Me encontraba en la habitación. Era un jueves soleado por la tarde. Leticia y Adam habían salido a no sé qué cosa, por lo que Yannick y yo éramos los únicos habitantes de la casa en esos momentos.
Me separé del espejo y salí del cuarto con paso decidido (o al menos trataba de que fuera de esa manera). Caminé por el pasillo y bajé las escaleras. Metí la mano en el bolsillo para comprobar si traía dinero. Sí.
— ¿A dónde vas? —preguntó a mi espalda cuando agarré la manija de la puerta principal.
— ¿Eso importa, Yannick? —dije volviéndome.
— ¿Qué tal si te secuestran? Van a preguntarme a dónde fuiste, y no quiero quedar como estúpido.

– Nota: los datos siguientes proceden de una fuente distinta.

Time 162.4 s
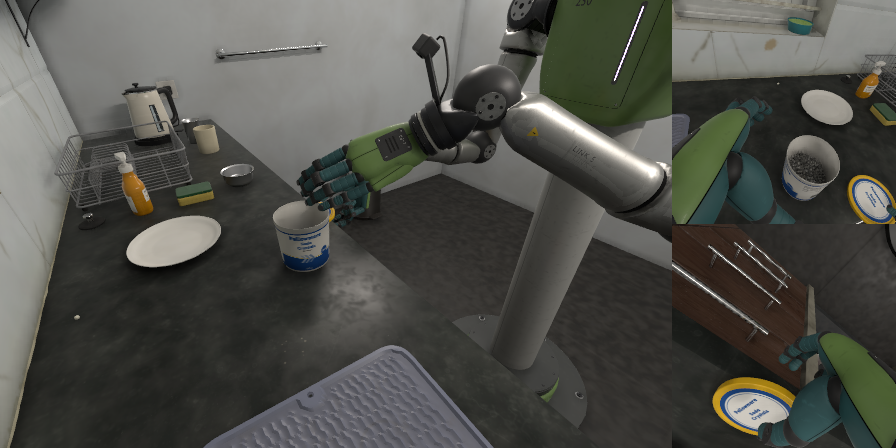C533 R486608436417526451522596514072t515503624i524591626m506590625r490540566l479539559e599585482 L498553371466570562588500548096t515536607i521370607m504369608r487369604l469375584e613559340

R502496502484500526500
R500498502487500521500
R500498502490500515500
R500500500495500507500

— ¡Jajá! ¡Qué positivo! Adiós. —le dije mientras abría la puerta. —Sé cuidarme sola —añadí antes de cerrarla.
Desde que me había enterado de los entrenamientos de la empresa, decidí ser un tanto más cautelosa. No le dije a Yannick a dónde me dirigía, sólo por si eso se usaba en mi contra.
El centro no quedaba lejos, pero no tenía ánimos caminar, así que tomé el autobús. El trayecto duró poco tiempo. Me bajé de este en la parada más cercana a mi destino. Una vez hecho esto, caminé hacia el lujoso edificio. Subí las escaleras principales dando traspiés. Luego corrí por encima de la alfombra roja. Doblé y recorrí los pasillos y escaleras necesarias. Un señor de la limpieza me gritó que no corriera, pero hice caso omiso.
En fin, cuando me encontraba frente a la puerta de Kiyoshi, di tres golpes un tanto frenéticos. Estaba de un humor muy extraño.
— ¡Pase! —exclamó la voz ahogada de Izumi desde adentro.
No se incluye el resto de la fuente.